BLOG – Why responsible mental health communication is a key media issue

By Lucy Nichol, Head of Marketing & Communications, NGI Solutions
It’s easy to think that, if we don’t work in mental health (or with mental health clients), that mental health media portrayals are beyond our remit. However, there are two key reasons why a basic understanding of responsible mental health reporting is paramount.

Firstly, a quarter of us are likely to experience a mental health problem – meaning that you or your loved ones are likely to engage in the conversation at some point in time.

Secondly, mental health problems are often used as descriptors in non-mental health stories and conversations. So it’s possible to use mental health stigma even if we’re not setting out to write on the topic.

To give this some context…

Have you ever heard anyone say, ‘God, she’s so tachycardic’ as a way to describe somebody’s personality?

Probably not.

Yet with mental health, it’s sadly still a part of today’s society to sometimes describe people as a mental health problem.

‘She’s so OCD, she’s like Monica from Friends’. 

‘I’m so depressed, I missed Love Island.’

So it’s worth being aware of mental health media best practice – even if you’re not working in the sector.

In 2017. activist and writer, Natasha Devon, launched the Mental Health Media Charter – a set of commitments that anyone working in media or PR can sign up to and ensure that mental health portrayals are responsibly communicated.

Given the fact that poor mental health descriptors and some of the outdated mental health phrases are still very much alive and in use, it’s easy to use them without thinking about them.
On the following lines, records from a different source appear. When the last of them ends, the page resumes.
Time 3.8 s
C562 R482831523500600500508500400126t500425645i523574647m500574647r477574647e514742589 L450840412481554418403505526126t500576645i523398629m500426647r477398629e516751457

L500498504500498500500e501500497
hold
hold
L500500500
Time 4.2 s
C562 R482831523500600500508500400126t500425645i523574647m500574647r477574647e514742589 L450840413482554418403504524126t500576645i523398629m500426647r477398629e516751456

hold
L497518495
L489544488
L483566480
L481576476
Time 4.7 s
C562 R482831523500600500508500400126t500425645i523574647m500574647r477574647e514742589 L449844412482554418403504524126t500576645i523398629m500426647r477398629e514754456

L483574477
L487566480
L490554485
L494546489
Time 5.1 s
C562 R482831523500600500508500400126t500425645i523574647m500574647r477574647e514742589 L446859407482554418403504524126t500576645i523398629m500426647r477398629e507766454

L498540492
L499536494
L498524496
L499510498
For example, describing somebody who has taken their own life as having ‘committed suicide’ harks back to the days when taking your own life was a criminal offence. The law changed many decades ago, but the terminology stuck. It is better in this instance to say ‘died by suicide’.

Similarly, mis-representing a TV character as being ‘psychotic’ rather than ‘psychopathic’ (as was the case in the media re Jodie Comer’s character, Villanelle in Killing Eve) can be really upsetting to people who do live with psychosis – which is a collection of symptoms that make people far more vulnerable, not far more violent, than the wider community. Linking the term ‘psychosis’ to a psychopathic serial killer like Villanelle can cause people to feel ashamed and stigmatised, and can influence discrimination and isolation by others.

As an agency, NGI Solutions is working with Newcastle United Foundation on its #BEAGAMECHANGER campaign – a project that raises awareness of mental health problems and encourages Newcastle United fans to speak more openly about mental health generally.

It’s obviously important that we represent the campaign and our case study volunteers fairly and responsibly. However, we have signed up to the Mental Health Media Charter to ensure that we practice these communications principles in all areas of our work.

Signing up to the charter doesn’t mean you’ll be policed and hung out to dry if you make a mistake. What it does mean is that you will have access to simple guidance to inform your communications, and that you are committed to doing your best to portray mental health accurately and in a non-stigmatising way.

So, I’d urge anyone working in or with the media to check out the guidance. At the very least, it will help you with a conversation you are bound to have at some point with a friend, colleague or family member who is struggling with a mental health problem.